Creating a cloud SLA from diagnostic data
- — 05 August, 2011 05:18
As a CSO and CIO you may be wondering why I crafted a diagnostic related to understanding your most critical web products. The original purpose of the diagnostic was to discern which applications and how applications are ported successfully to a service provider's cloud. The diagnostic determines which cloud IaaS products (storage components, network components, and virtualization machines) are needed for an application. It addresses the platform components (server/operating system and web server) in the PaaS layer. Lastly, it focuses on the SaaS software application.
Once, this analysis is done accurately, all of a corporation's top 10 applications are mapped to a public/private cloud. Simple ports (different version of virtualization software or later release of an operating system) can occur as long as they do not impact the software running in the SaaS layer. A matrix can be made for all ten applications and it may be possible to integrate more than one application on different portions of the infrastructure products. So what should be tested to ensure success?
I argue in previous articles that testing disaster recovery is the most important and difficult work a service provider can show to a potential cloud client. Hence, testing a disaster recovery plan is a very high priority. Also, it just happens that the information collected for disaster recovery is a superset of the information necessary for porting your main web applications to the cloud service provider.
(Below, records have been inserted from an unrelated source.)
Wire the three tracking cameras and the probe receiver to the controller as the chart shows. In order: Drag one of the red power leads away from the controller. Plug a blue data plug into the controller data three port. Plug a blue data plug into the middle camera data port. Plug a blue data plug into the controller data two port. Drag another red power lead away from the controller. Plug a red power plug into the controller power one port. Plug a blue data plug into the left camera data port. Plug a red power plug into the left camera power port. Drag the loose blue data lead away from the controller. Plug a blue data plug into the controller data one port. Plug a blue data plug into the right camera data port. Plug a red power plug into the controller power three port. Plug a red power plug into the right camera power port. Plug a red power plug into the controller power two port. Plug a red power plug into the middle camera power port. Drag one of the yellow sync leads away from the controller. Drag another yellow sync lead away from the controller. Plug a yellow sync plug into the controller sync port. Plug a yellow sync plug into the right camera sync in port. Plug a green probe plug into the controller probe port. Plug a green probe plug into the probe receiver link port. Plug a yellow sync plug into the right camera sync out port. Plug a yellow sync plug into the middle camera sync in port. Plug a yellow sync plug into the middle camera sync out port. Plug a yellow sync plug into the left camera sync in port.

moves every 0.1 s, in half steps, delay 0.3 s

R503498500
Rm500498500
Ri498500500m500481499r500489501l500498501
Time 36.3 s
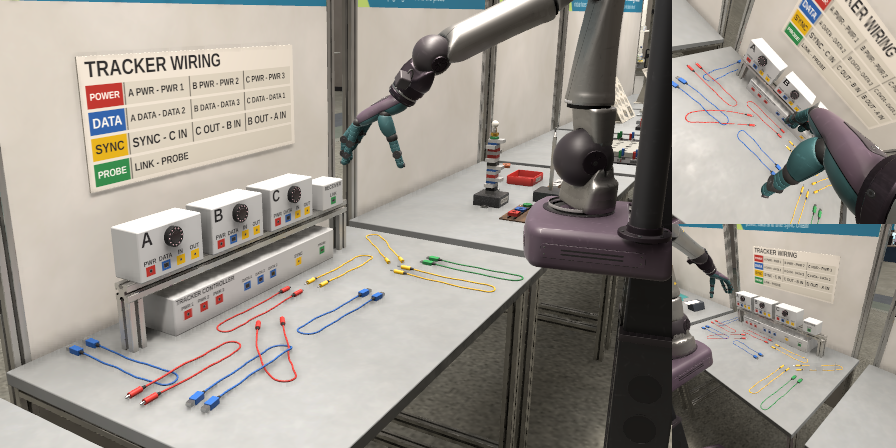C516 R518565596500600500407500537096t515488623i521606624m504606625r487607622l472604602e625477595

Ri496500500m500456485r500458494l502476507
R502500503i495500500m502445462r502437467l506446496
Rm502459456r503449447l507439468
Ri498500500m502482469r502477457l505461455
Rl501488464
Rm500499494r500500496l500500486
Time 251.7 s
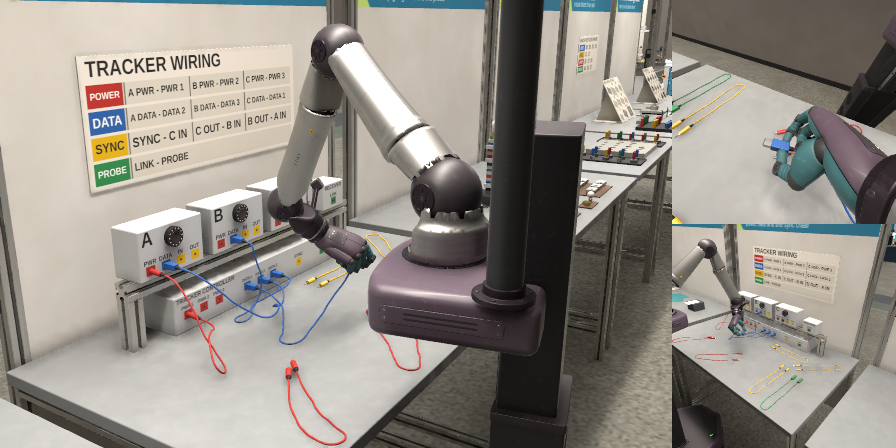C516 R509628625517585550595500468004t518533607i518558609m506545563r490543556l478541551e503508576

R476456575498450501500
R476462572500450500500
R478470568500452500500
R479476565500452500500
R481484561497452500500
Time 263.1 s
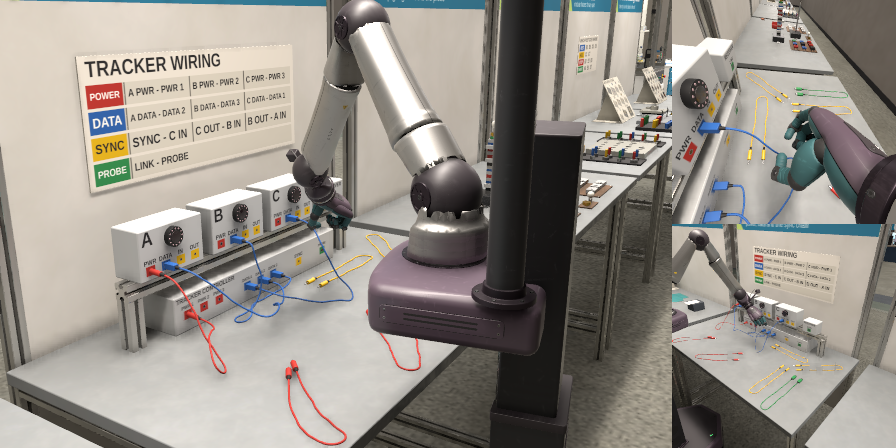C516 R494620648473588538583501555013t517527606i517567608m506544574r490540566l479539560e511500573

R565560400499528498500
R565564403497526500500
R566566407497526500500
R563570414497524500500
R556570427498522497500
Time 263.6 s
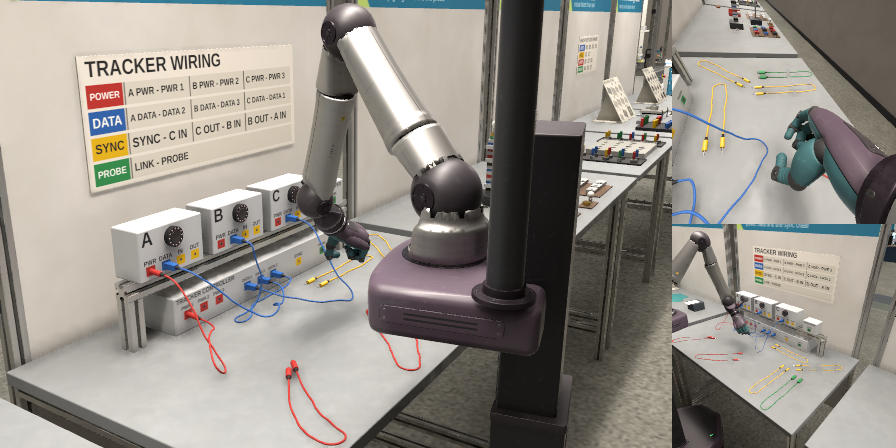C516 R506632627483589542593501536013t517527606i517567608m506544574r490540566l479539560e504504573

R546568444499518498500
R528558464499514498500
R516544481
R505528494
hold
Thorough analysis of each application shows the service provider how to port and test them in the cloud. It tests the basic applications in the cloud service provider's configuration (what is needed for all ten applications) and also the additional functionality needed for a successful disaster recovery of those same applications.
More importantly, the diagnostic helps determine what functionality was required for input into a SLA (Service Level Agreement) between a company and its cloud service provider. The accurate creation of the SLA is another end goal of the analysis. How does one gain confidence that the SLA covers all the various types of failure by the service provider? What should be analyzed first? Performance metrics are still needed for each supported application. Here are some other questions that need to be answered in order to properly come up with the performance metrics. Again this is a representative list; it is not necessarily complete.
* What is the web browser application's best user response type?
* What is the web browser application's response time under load (20% concurrent users)?
* For each application's components in each cloud layer, how long will component failure need to recover?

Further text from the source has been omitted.